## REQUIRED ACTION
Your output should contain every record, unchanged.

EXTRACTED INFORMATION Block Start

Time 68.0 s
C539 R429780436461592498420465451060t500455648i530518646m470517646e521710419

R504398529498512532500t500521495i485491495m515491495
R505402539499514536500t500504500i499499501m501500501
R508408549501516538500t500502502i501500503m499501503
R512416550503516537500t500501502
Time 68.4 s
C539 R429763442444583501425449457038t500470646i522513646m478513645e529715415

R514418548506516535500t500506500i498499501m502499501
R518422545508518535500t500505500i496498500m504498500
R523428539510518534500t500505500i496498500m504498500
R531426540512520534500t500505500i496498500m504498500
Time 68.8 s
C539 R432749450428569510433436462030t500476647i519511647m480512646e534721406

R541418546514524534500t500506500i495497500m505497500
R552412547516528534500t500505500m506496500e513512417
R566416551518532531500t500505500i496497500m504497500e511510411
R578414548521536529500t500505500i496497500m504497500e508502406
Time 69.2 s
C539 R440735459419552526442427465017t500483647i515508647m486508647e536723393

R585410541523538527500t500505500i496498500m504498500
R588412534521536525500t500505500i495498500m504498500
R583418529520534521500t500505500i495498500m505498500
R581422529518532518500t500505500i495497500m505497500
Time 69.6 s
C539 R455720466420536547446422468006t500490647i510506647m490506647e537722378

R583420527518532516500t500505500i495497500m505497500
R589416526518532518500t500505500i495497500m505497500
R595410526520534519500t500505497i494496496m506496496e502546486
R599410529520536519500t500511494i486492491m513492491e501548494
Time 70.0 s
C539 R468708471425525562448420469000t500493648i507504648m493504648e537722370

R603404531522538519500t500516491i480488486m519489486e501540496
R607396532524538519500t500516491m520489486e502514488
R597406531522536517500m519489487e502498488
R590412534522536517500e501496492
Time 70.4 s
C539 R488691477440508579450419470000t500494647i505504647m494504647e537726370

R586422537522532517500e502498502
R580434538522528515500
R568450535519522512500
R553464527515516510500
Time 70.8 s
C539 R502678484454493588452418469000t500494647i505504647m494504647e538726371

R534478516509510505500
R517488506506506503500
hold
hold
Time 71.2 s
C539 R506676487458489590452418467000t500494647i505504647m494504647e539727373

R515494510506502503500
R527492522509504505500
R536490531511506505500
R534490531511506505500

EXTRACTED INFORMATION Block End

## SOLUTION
Time 68.0 s
C539 R429780436461592498420465451060t500455648i530518646m470517646e521710419

R504398529498512532500t500521495i485491495m515491495
R505402539499514536500t500504500i499499501m501500501
R508408549501516538500t500502502i501500503m499501503
R512416550503516537500t500501502
Time 68.4 s
C539 R429763442444583501425449457038t500470646i522513646m478513645e529715415

R514418548506516535500t500506500i498499501m502499501
R518422545508518535500t500505500i496498500m504498500
R523428539510518534500t500505500i496498500m504498500
R531426540512520534500t500505500i496498500m504498500
Time 68.8 s
C539 R432749450428569510433436462030t500476647i519511647m480512646e534721406

R541418546514524534500t500506500i495497500m505497500
R552412547516528534500t500505500m506496500e513512417
R566416551518532531500t500505500i496497500m504497500e511510411
R578414548521536529500t500505500i496497500m504497500e508502406
Time 69.2 s
C539 R440735459419552526442427465017t500483647i515508647m486508647e536723393

R585410541523538527500t500505500i496498500m504498500
R588412534521536525500t500505500i495498500m504498500
R583418529520534521500t500505500i495498500m505498500
R581422529518532518500t500505500i495497500m505497500
Time 69.6 s
C539 R455720466420536547446422468006t500490647i510506647m490506647e537722378

R583420527518532516500t500505500i495497500m505497500
R589416526518532518500t500505500i495497500m505497500
R595410526520534519500t500505497i494496496m506496496e502546486
R599410529520536519500t500511494i486492491m513492491e501548494
Time 70.0 s
C539 R468708471425525562448420469000t500493648i507504648m493504648e537722370

R603404531522538519500t500516491i480488486m519489486e501540496
R607396532524538519500t500516491m520489486e502514488
R597406531522536517500m519489487e502498488
R590412534522536517500e501496492
Time 70.4 s
C539 R488691477440508579450419470000t500494647i505504647m494504647e537726370

R586422537522532517500e502498502
R580434538522528515500
R568450535519522512500
R553464527515516510500
Time 70.8 s
C539 R502678484454493588452418469000t500494647i505504647m494504647e538726371

R534478516509510505500
R517488506506506503500
hold
hold
Time 71.2 s
C539 R506676487458489590452418467000t500494647i505504647m494504647e539727373

R515494510506502503500
R527492522509504505500
R536490531511506505500
R534490531511506505500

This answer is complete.